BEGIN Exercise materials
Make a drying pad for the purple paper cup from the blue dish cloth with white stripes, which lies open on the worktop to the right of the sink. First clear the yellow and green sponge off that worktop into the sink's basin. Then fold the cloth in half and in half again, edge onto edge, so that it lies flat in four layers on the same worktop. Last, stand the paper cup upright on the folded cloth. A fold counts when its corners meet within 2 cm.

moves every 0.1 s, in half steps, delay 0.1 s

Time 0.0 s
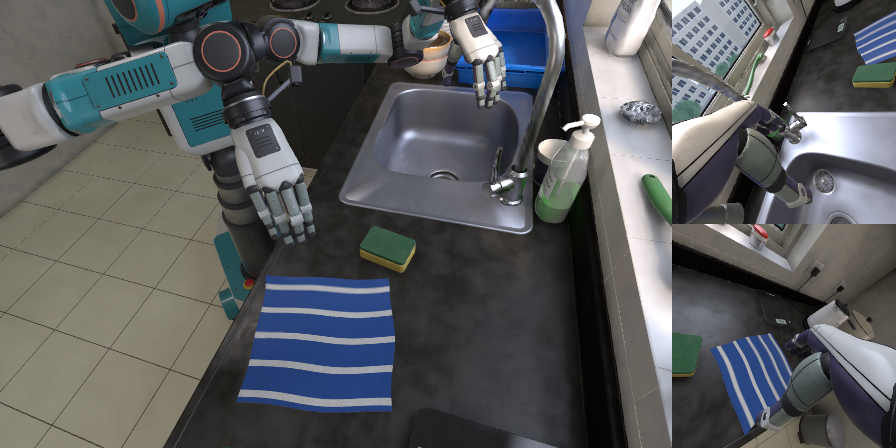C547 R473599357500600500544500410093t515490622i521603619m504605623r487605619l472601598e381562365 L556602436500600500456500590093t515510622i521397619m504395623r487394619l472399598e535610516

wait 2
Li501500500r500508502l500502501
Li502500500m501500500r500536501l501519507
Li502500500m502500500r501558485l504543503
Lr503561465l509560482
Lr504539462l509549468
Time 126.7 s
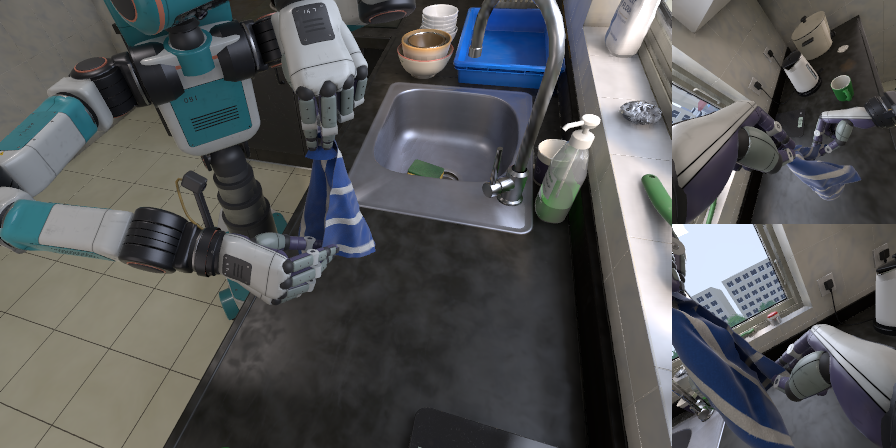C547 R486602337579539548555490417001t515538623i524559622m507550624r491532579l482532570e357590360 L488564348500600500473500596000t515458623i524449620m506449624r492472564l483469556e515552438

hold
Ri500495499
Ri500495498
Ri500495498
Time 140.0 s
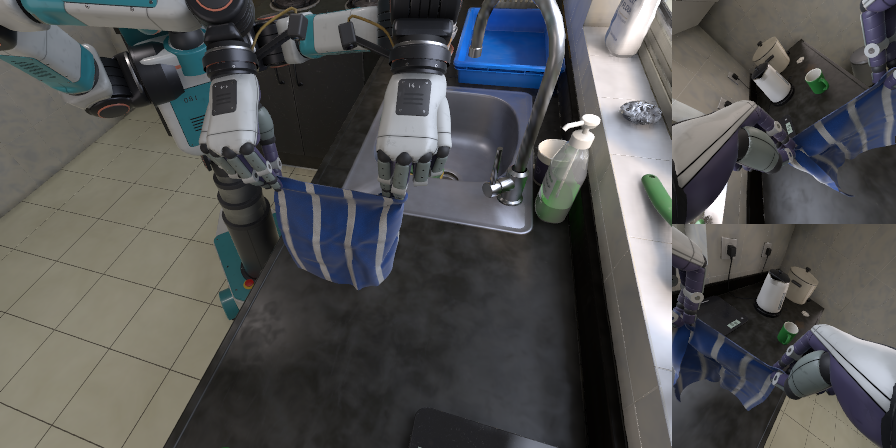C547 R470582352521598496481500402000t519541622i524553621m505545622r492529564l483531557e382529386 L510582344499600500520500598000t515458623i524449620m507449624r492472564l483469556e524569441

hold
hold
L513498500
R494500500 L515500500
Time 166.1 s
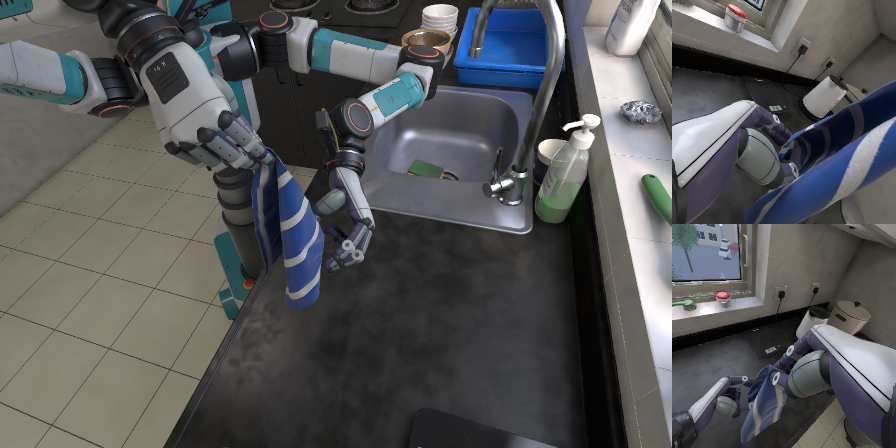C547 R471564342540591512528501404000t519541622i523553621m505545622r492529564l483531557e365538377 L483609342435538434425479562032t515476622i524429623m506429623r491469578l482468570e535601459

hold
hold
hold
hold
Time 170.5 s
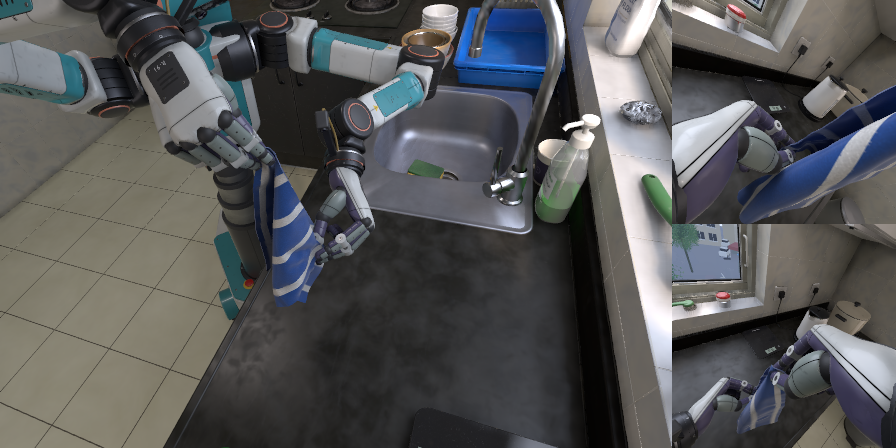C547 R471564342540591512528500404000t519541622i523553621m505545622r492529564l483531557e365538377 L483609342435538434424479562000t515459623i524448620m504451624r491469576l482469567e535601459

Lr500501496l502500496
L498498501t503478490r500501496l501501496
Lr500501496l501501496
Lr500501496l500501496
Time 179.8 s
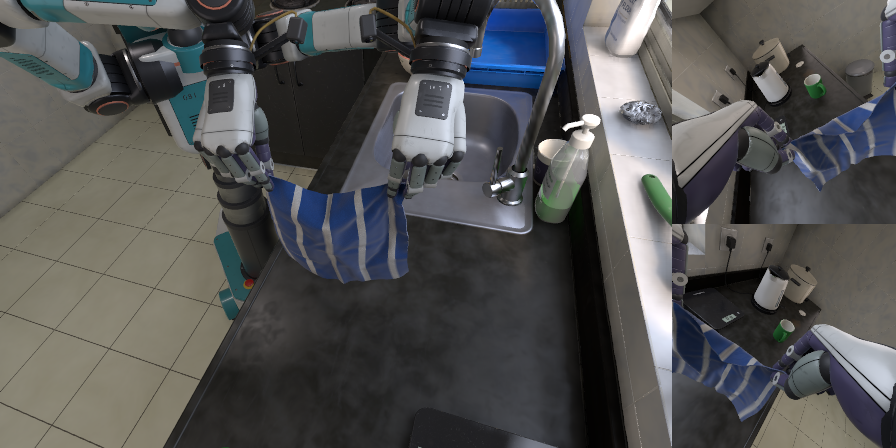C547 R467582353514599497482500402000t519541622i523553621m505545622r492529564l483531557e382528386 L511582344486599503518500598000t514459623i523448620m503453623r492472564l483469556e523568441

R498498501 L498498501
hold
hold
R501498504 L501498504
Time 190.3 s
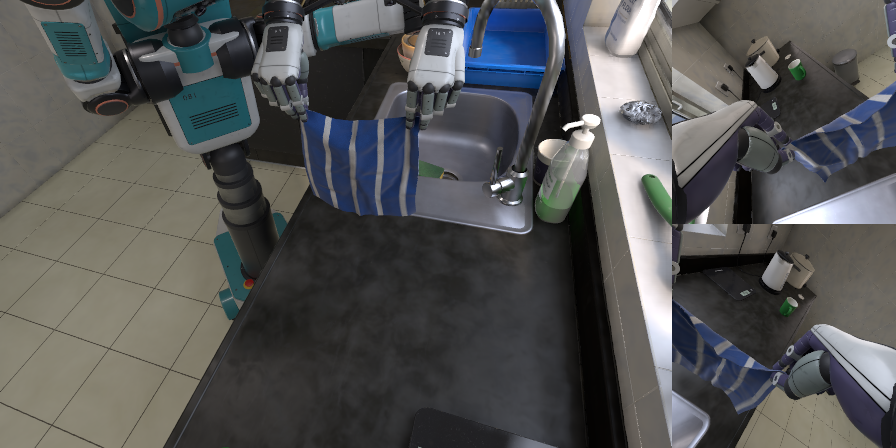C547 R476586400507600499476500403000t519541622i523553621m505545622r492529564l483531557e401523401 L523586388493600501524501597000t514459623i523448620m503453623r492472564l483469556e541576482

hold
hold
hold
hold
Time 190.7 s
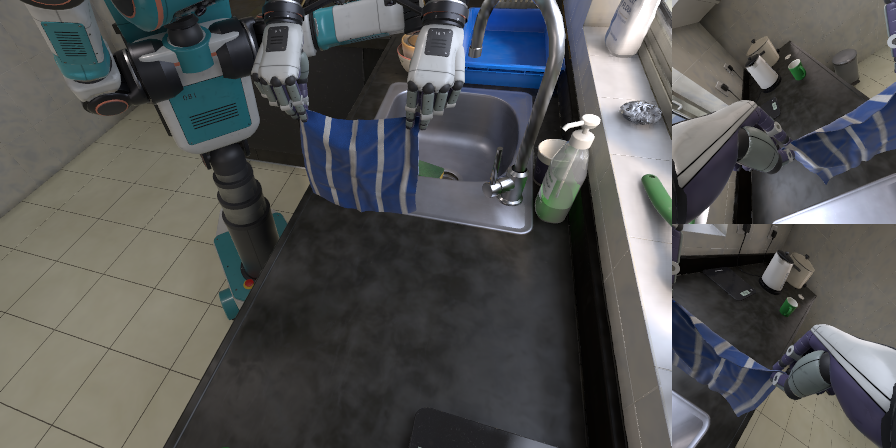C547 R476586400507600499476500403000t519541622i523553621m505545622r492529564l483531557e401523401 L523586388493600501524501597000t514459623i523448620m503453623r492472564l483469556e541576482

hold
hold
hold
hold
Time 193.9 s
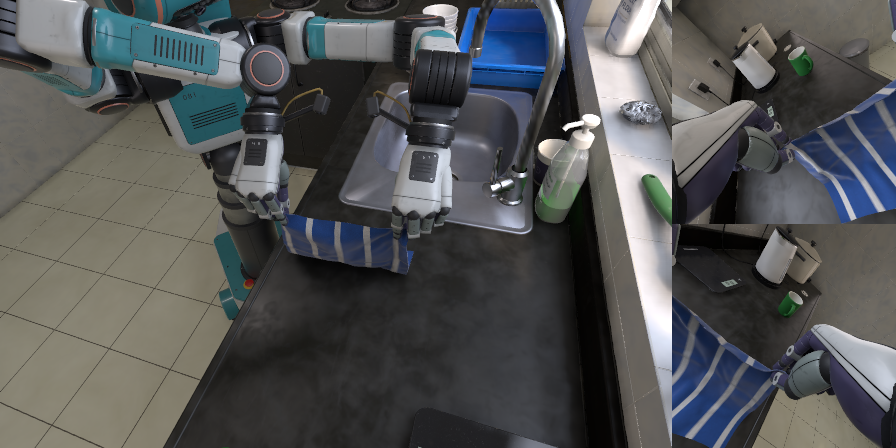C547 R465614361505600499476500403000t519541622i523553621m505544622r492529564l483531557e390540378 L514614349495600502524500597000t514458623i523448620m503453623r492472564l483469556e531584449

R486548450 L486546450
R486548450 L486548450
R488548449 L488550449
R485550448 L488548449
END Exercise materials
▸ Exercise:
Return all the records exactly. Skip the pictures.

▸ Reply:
Make a drying pad for the purple paper cup from the blue dish cloth with white stripes, which lies open on the worktop to the right of the sink. First clear the yellow and green sponge off that worktop into the sink's basin. Then fold the cloth in half and in half again, edge onto edge, so that it lies flat in four layers on the same worktop. Last, stand the paper cup upright on the folded cloth. A fold counts when its corners meet within 2 cm.

moves every 0.1 s, in half steps, delay 0.1 s

Time 0.0 s
C547 R473599357500600500544500410093t515490622i521603619m504605623r487605619l472601598e381562365 L556602436500600500456500590093t515510622i521397619m504395623r487394619l472399598e535610516

wait 2
Li501500500r500508502l500502501
Li502500500m501500500r500536501l501519507
Li502500500m502500500r501558485l504543503
Lr503561465l509560482
Lr504539462l509549468
Time 126.7 s
C547 R486602337579539548555490417001t515538623i524559622m507550624r491532579l482532570e357590360 L488564348500600500473500596000t515458623i524449620m506449624r492472564l483469556e515552438

hold
Ri500495499
Ri500495498
Ri500495498
Time 140.0 s
C547 R470582352521598496481500402000t519541622i524553621m505545622r492529564l483531557e382529386 L510582344499600500520500598000t515458623i524449620m507449624r492472564l483469556e524569441

hold
hold
L513498500
R494500500 L515500500
Time 166.1 s
C547 R471564342540591512528501404000t519541622i523553621m505545622r492529564l483531557e365538377 L483609342435538434425479562032t515476622i524429623m506429623r491469578l482468570e535601459

hold
hold
hold
hold
Time 170.5 s
C547 R471564342540591512528500404000t519541622i523553621m505545622r492529564l483531557e365538377 L483609342435538434424479562000t515459623i524448620m504451624r491469576l482469567e535601459

Lr500501496l502500496
L498498501t503478490r500501496l501501496
Lr500501496l501501496
Lr500501496l500501496
Time 179.8 s
C547 R467582353514599497482500402000t519541622i523553621m505545622r492529564l483531557e382528386 L511582344486599503518500598000t514459623i523448620m503453623r492472564l483469556e523568441

R498498501 L498498501
hold
hold
R501498504 L501498504
Time 190.3 s
C547 R476586400507600499476500403000t519541622i523553621m505545622r492529564l483531557e401523401 L523586388493600501524501597000t514459623i523448620m503453623r492472564l483469556e541576482

hold
hold
hold
hold
Time 190.7 s
C547 R476586400507600499476500403000t519541622i523553621m505545622r492529564l483531557e401523401 L523586388493600501524501597000t514459623i523448620m503453623r492472564l483469556e541576482

hold
hold
hold
hold
Time 193.9 s
C547 R465614361505600499476500403000t519541622i523553621m505544622r492529564l483531557e390540378 L514614349495600502524500597000t514458623i523448620m503453623r492472564l483469556e531584449

R486548450 L486546450
R486548450 L486548450
R488548449 L488550449
R485550448 L488548449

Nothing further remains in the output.